I'd said my piece and headed up to my bedroom.

It was still early but I was pretty drained. I read the kids a story, gave them both a kiss and said that their mother would be up soon to tuck them in. After brushing my teeth, I stripped down and went to sleep at nine thirty and surprisingly fell right to sleep. The next day there was a For Sale sign on our lawn.

I figured it was going to be a long weekend so Friday night I picked up two movies the kids might want to watch. Heather was probably going out Friday night, which gave me more than enough alone time with the kids.

When I pulled into the driveway, the For Sale sign was lying by the side of the house in pieces. Didn't really matter, it was on the MLS Listing and that's where everyone looked now a days anyway.

"Dad are we really selling our house?" both kids asked me.

"Yes we are sports, but don't worry, we'll be just fine."

"See I told you we were moving," my son David told his younger sister Megan. They weren't going to like the upcoming changes but they were resilient and would survive.

"You guys really selling the house?" Ken, my next-door neighbor asked me when I took the trashcans to the curb.
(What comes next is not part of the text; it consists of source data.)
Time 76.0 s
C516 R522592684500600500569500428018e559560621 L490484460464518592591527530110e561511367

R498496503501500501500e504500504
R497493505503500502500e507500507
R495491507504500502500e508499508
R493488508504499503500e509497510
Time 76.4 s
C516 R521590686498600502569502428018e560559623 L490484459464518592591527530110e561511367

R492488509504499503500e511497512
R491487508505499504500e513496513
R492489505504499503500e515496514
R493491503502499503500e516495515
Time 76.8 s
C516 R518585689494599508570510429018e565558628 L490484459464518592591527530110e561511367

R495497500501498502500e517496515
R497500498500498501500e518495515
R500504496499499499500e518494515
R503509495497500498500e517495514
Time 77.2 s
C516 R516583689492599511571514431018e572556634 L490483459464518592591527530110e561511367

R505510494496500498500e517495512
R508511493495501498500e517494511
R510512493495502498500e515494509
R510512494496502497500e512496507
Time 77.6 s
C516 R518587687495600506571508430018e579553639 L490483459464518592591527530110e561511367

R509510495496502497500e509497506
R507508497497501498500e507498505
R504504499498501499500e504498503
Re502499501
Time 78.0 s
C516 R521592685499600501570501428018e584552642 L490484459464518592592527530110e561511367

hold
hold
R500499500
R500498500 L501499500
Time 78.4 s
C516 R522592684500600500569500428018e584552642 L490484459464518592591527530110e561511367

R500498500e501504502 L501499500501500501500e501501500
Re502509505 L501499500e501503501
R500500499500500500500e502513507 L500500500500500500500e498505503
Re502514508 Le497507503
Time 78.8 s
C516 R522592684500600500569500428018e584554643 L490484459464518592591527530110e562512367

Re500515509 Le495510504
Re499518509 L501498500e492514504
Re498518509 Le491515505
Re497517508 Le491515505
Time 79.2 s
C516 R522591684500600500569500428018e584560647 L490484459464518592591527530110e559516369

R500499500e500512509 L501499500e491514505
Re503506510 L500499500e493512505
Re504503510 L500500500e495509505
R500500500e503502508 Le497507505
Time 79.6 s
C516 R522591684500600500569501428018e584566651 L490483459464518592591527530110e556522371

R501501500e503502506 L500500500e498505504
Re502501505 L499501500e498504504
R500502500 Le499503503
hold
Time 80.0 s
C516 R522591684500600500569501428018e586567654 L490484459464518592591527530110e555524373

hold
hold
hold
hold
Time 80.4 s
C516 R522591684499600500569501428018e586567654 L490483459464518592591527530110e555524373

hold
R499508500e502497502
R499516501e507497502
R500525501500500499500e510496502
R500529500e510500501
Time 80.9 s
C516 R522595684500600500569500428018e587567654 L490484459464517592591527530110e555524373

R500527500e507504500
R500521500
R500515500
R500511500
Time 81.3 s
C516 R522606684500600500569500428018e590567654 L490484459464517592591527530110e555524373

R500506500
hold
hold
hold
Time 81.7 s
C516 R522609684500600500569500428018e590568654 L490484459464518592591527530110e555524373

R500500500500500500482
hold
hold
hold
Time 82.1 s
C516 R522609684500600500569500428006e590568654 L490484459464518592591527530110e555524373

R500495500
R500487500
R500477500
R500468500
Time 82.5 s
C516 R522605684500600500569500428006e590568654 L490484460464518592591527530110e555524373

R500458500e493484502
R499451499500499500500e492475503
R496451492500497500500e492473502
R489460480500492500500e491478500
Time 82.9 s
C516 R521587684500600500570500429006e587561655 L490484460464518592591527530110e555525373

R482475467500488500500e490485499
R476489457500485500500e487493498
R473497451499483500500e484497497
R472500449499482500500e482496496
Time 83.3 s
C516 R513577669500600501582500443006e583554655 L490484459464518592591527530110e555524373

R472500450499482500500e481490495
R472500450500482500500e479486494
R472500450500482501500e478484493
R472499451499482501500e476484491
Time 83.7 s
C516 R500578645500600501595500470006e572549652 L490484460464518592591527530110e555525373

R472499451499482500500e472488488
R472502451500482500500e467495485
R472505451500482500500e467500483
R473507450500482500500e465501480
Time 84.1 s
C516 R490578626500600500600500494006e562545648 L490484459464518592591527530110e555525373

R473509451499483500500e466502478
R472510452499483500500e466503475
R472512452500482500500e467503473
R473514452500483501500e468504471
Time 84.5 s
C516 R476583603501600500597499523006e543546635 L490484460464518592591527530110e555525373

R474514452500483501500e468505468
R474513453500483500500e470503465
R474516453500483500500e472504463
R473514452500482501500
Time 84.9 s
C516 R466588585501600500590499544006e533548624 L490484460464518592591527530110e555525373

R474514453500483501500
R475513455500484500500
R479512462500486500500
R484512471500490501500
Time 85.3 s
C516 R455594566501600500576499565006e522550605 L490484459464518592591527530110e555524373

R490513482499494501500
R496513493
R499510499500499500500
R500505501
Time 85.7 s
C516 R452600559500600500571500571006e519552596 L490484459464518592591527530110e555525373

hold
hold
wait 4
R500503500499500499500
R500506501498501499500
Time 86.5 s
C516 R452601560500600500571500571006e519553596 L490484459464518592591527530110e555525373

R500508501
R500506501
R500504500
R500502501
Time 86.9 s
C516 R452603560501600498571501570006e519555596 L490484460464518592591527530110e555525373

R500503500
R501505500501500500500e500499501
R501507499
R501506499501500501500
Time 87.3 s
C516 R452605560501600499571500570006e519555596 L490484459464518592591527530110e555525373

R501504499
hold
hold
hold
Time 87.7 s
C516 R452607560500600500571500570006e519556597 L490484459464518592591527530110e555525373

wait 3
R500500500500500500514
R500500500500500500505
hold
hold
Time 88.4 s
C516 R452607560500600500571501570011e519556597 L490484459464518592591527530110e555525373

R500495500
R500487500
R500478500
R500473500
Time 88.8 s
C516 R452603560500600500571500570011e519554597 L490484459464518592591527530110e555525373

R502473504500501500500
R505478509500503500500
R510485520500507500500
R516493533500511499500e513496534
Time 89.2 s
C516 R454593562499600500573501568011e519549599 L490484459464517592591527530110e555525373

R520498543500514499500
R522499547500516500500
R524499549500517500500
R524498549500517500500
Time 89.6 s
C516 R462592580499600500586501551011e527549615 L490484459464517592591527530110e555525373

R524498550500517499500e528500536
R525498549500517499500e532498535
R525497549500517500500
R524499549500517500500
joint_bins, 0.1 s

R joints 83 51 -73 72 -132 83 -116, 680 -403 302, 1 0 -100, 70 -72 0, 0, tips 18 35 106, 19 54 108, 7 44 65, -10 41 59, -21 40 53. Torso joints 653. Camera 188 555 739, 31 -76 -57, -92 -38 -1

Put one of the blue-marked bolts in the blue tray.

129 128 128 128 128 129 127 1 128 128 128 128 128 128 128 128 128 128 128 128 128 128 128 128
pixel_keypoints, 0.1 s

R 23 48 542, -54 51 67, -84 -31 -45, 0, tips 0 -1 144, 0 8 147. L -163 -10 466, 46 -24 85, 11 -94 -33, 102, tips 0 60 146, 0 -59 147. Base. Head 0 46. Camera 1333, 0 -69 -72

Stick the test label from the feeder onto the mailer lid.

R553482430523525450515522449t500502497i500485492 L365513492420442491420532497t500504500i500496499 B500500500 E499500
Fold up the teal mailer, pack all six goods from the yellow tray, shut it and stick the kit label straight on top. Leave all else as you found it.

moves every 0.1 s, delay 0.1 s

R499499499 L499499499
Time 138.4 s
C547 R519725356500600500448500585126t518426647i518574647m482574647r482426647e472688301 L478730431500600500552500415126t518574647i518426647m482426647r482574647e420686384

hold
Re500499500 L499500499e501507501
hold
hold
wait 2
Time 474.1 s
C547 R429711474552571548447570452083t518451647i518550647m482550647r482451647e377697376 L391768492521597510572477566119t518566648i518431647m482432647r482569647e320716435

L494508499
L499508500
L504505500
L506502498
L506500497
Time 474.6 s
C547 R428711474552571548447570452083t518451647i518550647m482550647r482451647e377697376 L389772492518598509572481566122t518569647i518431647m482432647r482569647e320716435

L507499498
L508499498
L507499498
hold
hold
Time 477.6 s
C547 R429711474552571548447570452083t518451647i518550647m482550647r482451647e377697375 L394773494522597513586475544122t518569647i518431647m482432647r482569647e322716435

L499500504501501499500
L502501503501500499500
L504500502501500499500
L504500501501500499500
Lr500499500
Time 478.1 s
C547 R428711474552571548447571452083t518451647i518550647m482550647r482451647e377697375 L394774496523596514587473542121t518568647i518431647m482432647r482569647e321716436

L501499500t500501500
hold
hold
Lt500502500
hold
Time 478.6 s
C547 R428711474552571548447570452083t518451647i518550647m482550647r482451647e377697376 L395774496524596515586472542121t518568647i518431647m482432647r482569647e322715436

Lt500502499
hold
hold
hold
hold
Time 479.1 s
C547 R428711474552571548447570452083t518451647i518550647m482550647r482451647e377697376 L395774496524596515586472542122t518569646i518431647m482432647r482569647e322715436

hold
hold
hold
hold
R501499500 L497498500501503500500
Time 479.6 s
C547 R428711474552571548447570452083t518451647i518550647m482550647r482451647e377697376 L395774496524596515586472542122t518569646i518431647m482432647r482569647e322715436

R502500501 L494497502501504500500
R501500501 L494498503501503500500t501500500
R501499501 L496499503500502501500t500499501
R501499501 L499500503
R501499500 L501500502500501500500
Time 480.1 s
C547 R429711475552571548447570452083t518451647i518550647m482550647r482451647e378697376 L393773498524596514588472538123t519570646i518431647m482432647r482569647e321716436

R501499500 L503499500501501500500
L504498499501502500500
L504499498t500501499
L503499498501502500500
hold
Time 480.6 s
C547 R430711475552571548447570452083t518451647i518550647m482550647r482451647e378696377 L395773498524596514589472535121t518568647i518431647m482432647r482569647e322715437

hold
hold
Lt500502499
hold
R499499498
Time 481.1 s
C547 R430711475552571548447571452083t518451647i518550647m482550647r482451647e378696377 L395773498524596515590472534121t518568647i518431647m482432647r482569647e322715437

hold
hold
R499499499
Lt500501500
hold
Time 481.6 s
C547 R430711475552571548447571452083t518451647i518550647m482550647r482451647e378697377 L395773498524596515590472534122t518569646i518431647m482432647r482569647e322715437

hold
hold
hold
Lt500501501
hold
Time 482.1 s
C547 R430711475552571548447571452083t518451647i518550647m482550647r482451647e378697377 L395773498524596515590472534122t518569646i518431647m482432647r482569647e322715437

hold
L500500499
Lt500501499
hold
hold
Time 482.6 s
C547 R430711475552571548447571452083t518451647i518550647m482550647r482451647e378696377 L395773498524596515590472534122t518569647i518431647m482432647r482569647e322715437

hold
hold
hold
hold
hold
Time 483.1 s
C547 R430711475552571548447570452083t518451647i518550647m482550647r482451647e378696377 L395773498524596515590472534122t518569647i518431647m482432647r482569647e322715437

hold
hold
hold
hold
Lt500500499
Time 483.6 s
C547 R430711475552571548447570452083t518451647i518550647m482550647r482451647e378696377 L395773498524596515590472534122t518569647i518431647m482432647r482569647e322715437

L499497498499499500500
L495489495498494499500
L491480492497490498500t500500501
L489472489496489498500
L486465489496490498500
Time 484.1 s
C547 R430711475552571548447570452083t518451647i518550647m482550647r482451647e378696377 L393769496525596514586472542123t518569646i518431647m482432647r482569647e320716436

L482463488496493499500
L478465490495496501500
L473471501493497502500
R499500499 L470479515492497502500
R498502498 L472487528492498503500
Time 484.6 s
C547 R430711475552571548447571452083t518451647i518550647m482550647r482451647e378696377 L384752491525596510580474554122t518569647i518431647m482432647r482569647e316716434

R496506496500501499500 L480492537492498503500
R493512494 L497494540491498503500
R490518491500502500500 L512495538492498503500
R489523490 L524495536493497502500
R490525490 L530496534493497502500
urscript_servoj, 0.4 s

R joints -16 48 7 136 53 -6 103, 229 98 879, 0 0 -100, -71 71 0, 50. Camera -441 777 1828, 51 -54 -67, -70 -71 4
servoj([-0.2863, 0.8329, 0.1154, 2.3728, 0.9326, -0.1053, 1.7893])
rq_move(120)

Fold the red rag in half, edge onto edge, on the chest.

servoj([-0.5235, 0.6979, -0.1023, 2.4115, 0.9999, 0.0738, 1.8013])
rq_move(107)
"Yup, caught Heather cheating on me and divorcing the bitch," I said it with a smile on my face. He looked a little taken back at my frankness and said that he was sorry and would miss us, walking back to his house. I figured, knowing his wife Pam, in an hour the whole neighborhood would know.

"We're not selling the house," Heather yelled as I walked through the kitchen door. "You can't sell it without my permission and I'm not giving it," she said with her arms crossed in front of her.

"Then we'll get nothing out of the house when it goes into foreclosure. This way if we sold it at least we'll get a few bucks."

"The house is not for sale!"

"Suit yourself." I wasn't going to get into an argument about it. I went upstairs to change.

After hearing two phone calls I could tell it was going to be a loud night. I heard "Jesus Christ" and "he said what?" as I slipped on a pair of shorts and a tee shirt. I waked down the stairs to beard the lioness in her kitchen.